Inside Aardman: Wallace & Gromit and Friends
Young V&A | London
Opening: 12 February 2026 – Closing: 15 November 2026
The exhibition takes visitors behind the scenes of Aardman’s stop-motion animation process, from idea development and storyboarding to model making, filming and post-production. Over 150 items will be on display, including early character sketches, concept art, puppets, character ‘bibles’, props, scripts, set models, development sketches for Morph, early character ideas for Wallace & Gromit, a hand-drawn storyboard from ‘The Wrong Trousers’ train chase, and the duo’s motorbike and sidecar from ‘Vengeance Most Fowl’. Interactive activities for children include storyboarding, designing characters, experimenting with lighting a set, creating Live Action Videos, and ‘touch’ objects showcasing animation techniques and materials.

Maggie’s: Architecture that Cares
V&A Dundee | Dundee
Opening: 6 March 2026 – Closing: 1 November 2026
This free exhibition explores the design of Maggie’s cancer care centres across the UK, designed by globally recognised architects including Frank Gehry, Zaha Hadid, Richard Rogers, Norman Foster and Benedetta Tagliabue. The exhibition features newly commissioned film and interviews, personal objects, photography, sketches and architects’ models, and quiet reflective spaces. It tells the story of how Maggie Keswick Jencks and oncology nurse Laura Lee created a blueprint for cancer care spaces that put human connection and nature at their heart, with each centre designed around ‘the kitchen table’ philosophy to create a sense of home and community in Dundee.

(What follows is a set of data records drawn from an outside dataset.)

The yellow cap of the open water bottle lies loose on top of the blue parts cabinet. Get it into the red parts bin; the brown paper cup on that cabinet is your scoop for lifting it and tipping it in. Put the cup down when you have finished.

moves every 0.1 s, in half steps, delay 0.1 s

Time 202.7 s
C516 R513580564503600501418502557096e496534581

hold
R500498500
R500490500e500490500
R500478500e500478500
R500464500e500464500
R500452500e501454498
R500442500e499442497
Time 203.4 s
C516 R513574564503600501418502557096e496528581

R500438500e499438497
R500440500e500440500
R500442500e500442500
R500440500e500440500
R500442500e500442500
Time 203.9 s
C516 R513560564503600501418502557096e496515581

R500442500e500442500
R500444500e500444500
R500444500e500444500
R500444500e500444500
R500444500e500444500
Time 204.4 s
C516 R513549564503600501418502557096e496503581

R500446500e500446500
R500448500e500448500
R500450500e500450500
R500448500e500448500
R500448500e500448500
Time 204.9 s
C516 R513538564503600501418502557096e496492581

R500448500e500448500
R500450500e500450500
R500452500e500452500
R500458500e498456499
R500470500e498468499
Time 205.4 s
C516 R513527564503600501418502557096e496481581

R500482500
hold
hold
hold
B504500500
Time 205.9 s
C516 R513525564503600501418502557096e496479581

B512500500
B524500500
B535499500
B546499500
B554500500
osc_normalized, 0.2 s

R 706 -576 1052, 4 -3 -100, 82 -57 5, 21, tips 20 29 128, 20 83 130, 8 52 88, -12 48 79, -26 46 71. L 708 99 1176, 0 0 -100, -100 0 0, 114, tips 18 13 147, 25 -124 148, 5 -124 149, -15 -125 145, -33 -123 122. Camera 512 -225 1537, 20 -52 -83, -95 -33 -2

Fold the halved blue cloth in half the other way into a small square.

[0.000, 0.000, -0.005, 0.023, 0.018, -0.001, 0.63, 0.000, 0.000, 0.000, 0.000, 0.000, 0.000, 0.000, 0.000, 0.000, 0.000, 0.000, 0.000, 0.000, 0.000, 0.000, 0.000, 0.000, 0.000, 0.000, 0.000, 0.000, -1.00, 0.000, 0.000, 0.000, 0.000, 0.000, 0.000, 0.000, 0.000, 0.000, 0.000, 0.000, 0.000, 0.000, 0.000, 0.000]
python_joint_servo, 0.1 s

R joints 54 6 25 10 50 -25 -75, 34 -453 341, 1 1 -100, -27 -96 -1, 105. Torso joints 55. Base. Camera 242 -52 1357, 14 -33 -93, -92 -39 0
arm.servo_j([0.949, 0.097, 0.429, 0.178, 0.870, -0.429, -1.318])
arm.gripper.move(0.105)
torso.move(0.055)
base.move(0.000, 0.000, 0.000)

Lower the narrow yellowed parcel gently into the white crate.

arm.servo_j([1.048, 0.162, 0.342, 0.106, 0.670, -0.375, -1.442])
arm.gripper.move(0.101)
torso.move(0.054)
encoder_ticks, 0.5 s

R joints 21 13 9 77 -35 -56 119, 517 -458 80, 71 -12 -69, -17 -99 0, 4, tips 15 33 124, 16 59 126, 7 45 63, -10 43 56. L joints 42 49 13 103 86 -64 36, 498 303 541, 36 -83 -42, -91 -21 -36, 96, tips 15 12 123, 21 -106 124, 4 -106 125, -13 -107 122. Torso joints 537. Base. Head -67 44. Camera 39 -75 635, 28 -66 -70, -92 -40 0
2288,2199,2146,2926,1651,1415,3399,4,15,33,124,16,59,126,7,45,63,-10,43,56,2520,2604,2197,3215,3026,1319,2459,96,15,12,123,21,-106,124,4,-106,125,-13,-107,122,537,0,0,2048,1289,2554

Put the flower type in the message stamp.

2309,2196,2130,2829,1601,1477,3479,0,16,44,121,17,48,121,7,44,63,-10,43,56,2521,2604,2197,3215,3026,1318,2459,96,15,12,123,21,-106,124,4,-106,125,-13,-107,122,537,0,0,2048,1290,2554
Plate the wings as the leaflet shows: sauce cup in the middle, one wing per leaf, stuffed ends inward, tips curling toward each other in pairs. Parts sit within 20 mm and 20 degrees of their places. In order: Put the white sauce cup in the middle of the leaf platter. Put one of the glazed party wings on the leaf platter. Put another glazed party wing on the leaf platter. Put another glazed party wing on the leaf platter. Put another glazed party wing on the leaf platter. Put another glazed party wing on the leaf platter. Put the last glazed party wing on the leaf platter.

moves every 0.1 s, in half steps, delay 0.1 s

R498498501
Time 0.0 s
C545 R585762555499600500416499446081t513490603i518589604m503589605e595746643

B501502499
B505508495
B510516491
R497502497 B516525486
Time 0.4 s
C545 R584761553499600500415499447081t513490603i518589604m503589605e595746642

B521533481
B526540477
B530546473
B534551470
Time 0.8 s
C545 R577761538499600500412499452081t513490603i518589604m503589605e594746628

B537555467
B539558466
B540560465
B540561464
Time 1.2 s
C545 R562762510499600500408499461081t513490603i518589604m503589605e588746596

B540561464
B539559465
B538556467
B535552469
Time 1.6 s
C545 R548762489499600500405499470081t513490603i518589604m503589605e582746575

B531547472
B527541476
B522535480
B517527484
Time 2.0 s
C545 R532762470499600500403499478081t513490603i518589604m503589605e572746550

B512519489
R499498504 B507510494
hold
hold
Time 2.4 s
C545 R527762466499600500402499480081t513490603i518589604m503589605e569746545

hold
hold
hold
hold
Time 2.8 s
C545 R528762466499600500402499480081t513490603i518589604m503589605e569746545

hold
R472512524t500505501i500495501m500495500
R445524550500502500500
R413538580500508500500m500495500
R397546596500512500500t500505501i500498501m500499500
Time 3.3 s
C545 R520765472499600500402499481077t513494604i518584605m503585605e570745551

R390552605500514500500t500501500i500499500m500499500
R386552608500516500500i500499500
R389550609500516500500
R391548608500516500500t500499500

Beneath the Great Wave: Hokusai, Hiroshige, and ukiyo-e print
The Whitworth, The University of Manchester | Manchester
Opening: 14 March 2026 – Closing: 16 November 2026
The Whitworth’s first exhibition dedicated to Japanese prints in over 100 years presents iconic artworks by Katsushika Hokusai (1760–1849) and Utagawa Hiroshige (1797–1858) to explore the evolution of traditional ukiyo-e woodblock prints and paintings. The exhibition showcases rarely seen prints from the Whitworth collection alongside institutional and private collection loans. ‘Pictures of a Floating World’ ukiyo-e prints were popularised during the Edo period (1615–1868) and reveal Tokyo’s emergence as a city at the cusp of the modern age.

Funding

The Cold War Network has received £19,604 from the National Lottery Community Fund to expand National Cold War Heritage Week. The funding will support the creation of a Cold War Engagement Resource Pack and free training webinars for its more than 650 members, from military museums and historic airfields to independently run bunkers and archive collections, as well as major Cold War heritage sites managed by The National Trust and English Heritage.

Newcastle’s Discovery Museum has been awarded £193,000 by the National Lottery Heritage Fund to develop a new flexible space for high-profile temporary exhibitions. The new space will replace the Working Lives gallery and the first exhibition is planned for summer 2026.